Technically, quantum computing is the integration of quantum physics, mathematics, and computer science methods for the advancement of computational models. It applies two main quantum properties namely superposition and entanglement, which allows the development of quantum computers. Quantum computing incorporates these behaviors of quantum particles to execute computational technologies that are exponentially faster than classic computers.
Quantum computing, in simple terms, is that it is designed to tackle extremely difficult scientific problems by harnessing computing power far beyond the limit of classical supercomputers. If a classic computer is compared to a hot air balloon in computation speed, a quantum computer is like a Space Shuttle.
Quantum computers excel at running simulations that are impossible for conventional computers, leading to breakthroughs for example water molecules have already been simulated on a quantum computer.

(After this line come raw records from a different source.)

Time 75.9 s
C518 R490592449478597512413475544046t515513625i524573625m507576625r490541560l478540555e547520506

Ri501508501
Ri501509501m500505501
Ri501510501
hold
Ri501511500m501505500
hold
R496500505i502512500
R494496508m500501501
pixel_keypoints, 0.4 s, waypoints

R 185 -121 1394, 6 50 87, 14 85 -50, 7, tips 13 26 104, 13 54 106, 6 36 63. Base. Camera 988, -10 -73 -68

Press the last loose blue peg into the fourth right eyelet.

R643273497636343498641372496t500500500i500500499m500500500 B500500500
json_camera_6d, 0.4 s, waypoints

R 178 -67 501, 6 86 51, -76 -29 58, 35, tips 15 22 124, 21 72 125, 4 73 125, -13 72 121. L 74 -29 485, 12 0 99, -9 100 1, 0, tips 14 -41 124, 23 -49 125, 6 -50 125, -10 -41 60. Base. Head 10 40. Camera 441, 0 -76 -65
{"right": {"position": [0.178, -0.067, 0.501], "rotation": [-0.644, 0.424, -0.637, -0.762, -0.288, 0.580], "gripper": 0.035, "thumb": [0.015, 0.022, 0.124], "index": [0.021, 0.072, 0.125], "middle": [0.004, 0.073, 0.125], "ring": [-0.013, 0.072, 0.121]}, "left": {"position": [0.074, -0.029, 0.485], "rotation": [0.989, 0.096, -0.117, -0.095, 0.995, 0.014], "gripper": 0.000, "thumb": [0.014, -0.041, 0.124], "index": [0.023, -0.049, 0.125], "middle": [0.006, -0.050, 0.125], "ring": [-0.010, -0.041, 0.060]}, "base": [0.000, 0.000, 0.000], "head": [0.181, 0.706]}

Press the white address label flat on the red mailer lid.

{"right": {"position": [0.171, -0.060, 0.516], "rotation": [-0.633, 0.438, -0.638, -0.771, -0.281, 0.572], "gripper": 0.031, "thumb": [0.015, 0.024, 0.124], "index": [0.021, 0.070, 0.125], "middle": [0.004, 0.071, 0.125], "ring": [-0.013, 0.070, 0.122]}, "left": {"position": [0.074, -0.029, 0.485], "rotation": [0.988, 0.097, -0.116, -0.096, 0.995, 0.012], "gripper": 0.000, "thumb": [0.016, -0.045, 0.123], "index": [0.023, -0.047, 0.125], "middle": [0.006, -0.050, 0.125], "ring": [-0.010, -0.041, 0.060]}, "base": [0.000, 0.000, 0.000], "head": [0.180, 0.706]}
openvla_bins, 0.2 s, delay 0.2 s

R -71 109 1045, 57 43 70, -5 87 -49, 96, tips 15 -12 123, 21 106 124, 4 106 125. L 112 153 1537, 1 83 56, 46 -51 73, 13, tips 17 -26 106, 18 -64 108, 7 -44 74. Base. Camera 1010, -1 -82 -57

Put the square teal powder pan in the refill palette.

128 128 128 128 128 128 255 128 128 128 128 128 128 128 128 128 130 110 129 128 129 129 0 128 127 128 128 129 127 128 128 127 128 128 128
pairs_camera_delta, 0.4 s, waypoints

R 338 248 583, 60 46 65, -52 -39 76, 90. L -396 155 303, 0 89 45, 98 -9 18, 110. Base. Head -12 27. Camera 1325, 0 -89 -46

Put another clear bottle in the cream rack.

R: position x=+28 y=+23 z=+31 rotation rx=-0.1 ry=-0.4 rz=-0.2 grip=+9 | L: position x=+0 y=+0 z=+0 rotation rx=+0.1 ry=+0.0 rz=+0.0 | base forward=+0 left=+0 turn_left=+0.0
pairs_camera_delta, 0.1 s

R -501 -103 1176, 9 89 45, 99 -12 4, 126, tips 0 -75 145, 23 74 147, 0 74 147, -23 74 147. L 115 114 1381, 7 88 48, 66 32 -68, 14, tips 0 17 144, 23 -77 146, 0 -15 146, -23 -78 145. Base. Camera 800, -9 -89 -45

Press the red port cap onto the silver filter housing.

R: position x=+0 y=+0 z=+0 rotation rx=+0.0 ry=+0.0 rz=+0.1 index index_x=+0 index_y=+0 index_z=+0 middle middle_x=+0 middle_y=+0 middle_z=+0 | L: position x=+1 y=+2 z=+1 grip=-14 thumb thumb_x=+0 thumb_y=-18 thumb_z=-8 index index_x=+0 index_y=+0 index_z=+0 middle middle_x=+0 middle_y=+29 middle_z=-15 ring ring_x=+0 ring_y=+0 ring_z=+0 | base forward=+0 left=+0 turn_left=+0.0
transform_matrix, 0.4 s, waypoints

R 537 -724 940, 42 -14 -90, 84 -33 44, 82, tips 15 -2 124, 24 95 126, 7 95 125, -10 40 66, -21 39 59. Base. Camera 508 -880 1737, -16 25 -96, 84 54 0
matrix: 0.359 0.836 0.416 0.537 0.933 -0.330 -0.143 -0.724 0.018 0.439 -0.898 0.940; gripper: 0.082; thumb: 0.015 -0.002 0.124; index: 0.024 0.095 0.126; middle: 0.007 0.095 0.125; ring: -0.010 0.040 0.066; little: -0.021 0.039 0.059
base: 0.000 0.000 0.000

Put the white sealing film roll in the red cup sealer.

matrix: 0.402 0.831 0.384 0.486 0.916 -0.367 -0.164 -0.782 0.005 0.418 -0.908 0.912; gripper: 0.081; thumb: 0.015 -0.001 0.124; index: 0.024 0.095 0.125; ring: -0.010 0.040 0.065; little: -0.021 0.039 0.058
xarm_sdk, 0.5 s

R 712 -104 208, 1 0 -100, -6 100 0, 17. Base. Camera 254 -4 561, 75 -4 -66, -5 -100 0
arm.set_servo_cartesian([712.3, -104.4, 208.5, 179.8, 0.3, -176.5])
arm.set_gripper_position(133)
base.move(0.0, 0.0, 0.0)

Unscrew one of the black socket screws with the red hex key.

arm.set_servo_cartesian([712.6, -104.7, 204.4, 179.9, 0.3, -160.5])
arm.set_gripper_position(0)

The use of quantum computing in different industries having superfast parallel computing power will produce disruptive results which are of great significance to science and business. It holds the promise of exponentially accelerating the ability of classical computers in solving important social and economic problems. By tapping into this unprecedented computational power, scientists are expected to make new revolutions in artificial intelligence, weather forecasting, drug design.
If you put superconducting quantum computers into use in the pharmaceutical sector it will be able to quickly select the most promising combination of drug molecules from all available drug molecule candidates. Saving time and cost in the development process, Covid19 vaccines, would be able to come sooner and more efficiently to market.
The biggest challenge by far is the changing climate, and it’s worsening impact on food supplies, natural disasters and rising oceans. Quantum computing can unlock new approaches for tackling climate change by contributing to the development of new zero-emission technologies like for example energy production and how we store power.
Hackers and Cybersecurity will battle each other on a quantum computing realm. We now live in a world where cars, hospitals and nuclear missiles run on code — programmers can literally control reality. As the world becomes more digitized, it also becomes more hackable. Cyber attacks, data breaches, even cyber warfare are all very real. Encryption has already been developed that theoretically cannot be broken by quantum computers, and when quantum computers become powerful enough there’ll be a shift to these new algorithms.